Ces changements excitèrent d’abord quelques murmures ; un prêtre écrivit que Pierre était l’Antéchrist, parce qu’il ne voulait point de patriarche ; et l’art de l’imprimerie, que le czar encourageait, servit à faire imprimer contre lui des libelles ; mais aussi un autre prêtre répondit que ce prince ne pouvait être l’Antéchrist, parce que le nombre de 666 ne se trouvait pas dans son nom, et qu’il n’avait point le signe de la bête. Les plaintes furent bientôt réprimées[1]. Pierre, en effet, donna bien plus à son Église qu’il ne lui ôta : car il rendit peu à peu le clergé plus régulier et plus savant.
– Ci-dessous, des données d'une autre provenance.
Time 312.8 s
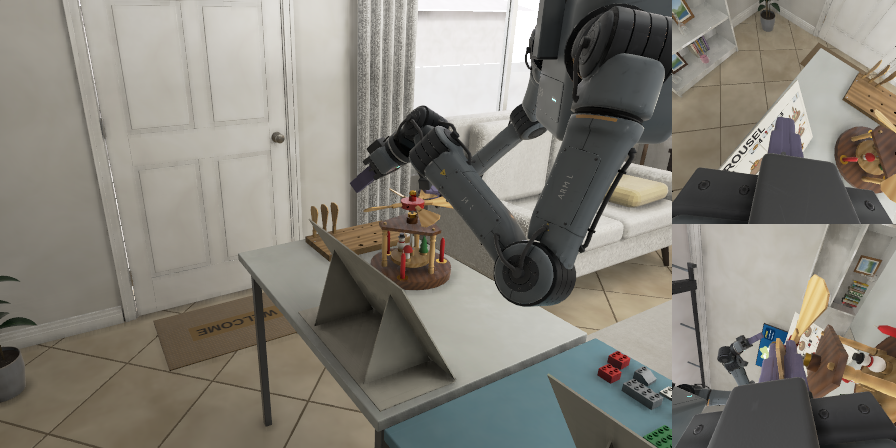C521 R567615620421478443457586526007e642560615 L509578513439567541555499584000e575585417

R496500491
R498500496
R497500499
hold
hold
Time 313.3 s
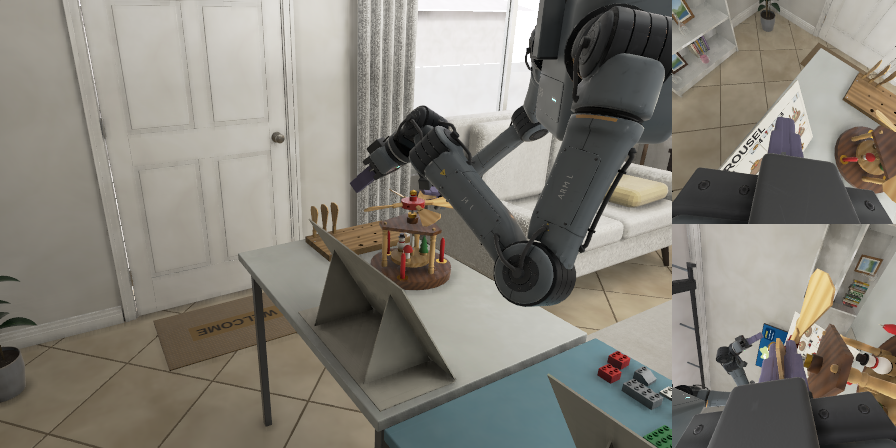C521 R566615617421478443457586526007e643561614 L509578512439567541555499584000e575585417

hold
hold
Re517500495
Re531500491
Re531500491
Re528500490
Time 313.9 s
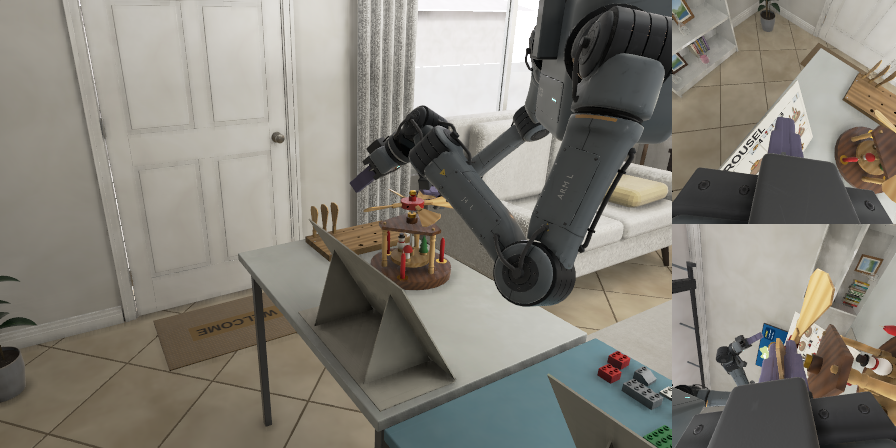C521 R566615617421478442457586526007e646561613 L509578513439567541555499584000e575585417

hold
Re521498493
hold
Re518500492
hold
Il a fondé à Moscou trois colléges où l’on apprend les langues, et où ceux qui se destinaient à la prêtrise étaient obligés d’étudier.
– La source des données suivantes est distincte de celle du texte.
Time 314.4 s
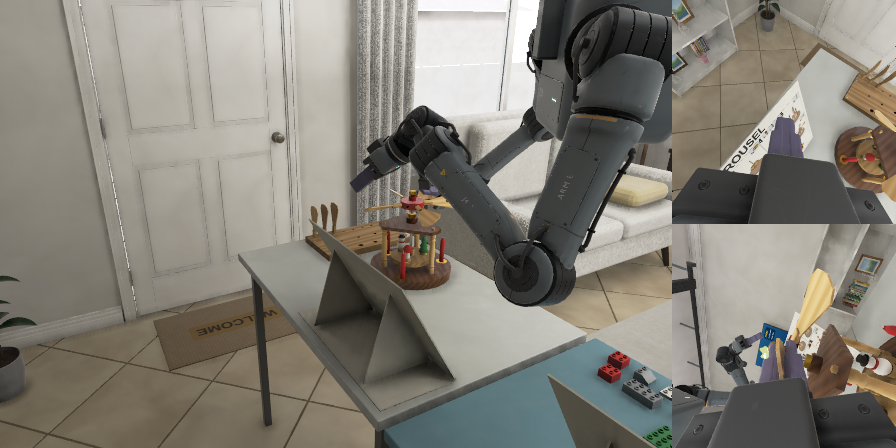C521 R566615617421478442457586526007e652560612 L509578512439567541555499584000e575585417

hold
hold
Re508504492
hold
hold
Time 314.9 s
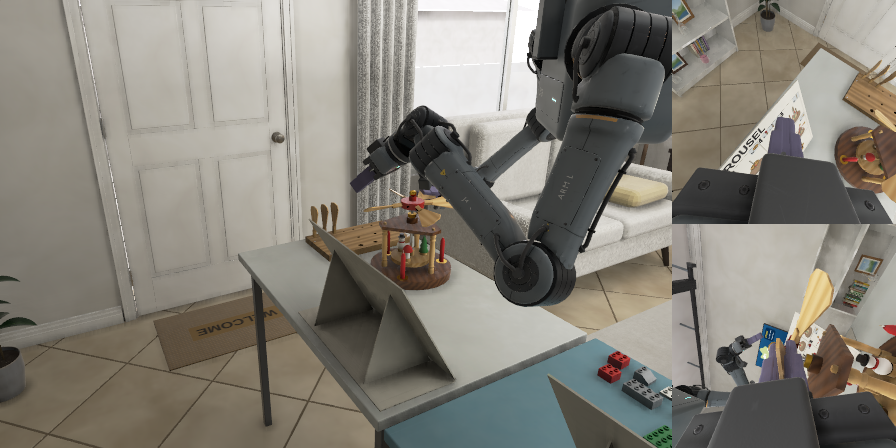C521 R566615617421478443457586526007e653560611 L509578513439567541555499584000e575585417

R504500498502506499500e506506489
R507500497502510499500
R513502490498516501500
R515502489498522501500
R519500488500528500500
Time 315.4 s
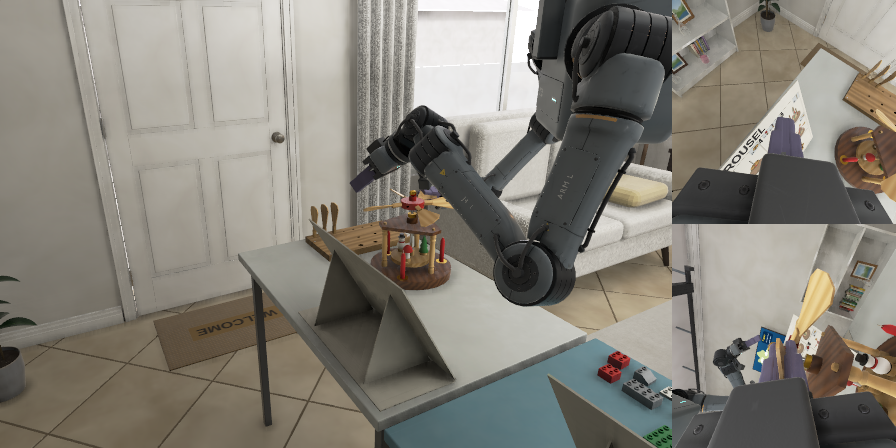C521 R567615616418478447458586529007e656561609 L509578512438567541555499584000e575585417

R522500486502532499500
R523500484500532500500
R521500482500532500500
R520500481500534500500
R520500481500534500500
Une des réformes les plus nécessaires était l’abolition ou du moins l’adoucissement de quatre grands carêmes : ancien assujettissement de l’Église grecque, aussi pernicieux pour ceux qui travaillent aux ouvrages publics, et surtout pour les soldats, que le fut l’ancienne superstition des Juifs de ne point combattre le jour du sabbat. Aussi le czar dispensa-t-il au moins ses troupes et ses ouvriers de ces carêmes, dans lesquels d’ailleurs, s’il n’était pas permis de manger, il était d’usage de s’enivrer. Il les dispensa même de l’abstinence les jours maigres ; les aumôniers de vaisseau et de régiment furent obligés d’en donner l’exemple, et le donnèrent sans répugnance.
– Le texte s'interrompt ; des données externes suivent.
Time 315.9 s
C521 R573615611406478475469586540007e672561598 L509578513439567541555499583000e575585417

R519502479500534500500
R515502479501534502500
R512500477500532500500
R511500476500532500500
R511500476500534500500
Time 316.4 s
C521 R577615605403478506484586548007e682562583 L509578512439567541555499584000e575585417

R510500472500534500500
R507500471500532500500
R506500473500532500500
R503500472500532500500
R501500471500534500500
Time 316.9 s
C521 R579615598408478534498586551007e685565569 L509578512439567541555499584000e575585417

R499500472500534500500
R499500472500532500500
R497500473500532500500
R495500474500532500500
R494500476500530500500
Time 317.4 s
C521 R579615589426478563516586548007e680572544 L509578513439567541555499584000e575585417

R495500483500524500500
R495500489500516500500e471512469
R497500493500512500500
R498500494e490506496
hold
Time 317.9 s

Le calendrier était un objet important. L’année fut autrefois réglée dans tous les pays de la terre par les chefs de la religion, non-seulement à cause des fêtes, mais parce que anciennement l’astronomie n’était guère connue que des prêtres. L’année commençait au premier de septembre chez les Russes ; il ordonna que désormais l’année commencerait au premier de janvier, comme dans notre Europe. Ce changement fut indiqué pour l’année 1700, à l’ouverture du siècle, qu’il fit célébrer par un jubilé et par de grandes solennités. La populace admirait comment le czar avait pu changer le cours du soleil. Quelques obstinés, persuadés que Dieu avait créé le monde en septembre, continuèrent leur ancien style ; mais il changea dans les bureaux, dans les chancelleries, et bientôt dans tout l’empire. Pierre n’adoptait pas le calendrier grégorien

  1. Voltaire a dit, dans L’Histoire de Charles XII (voyez dans ce volume, page 160), quel fut le moyen de répression qu’employa Pierre Ier.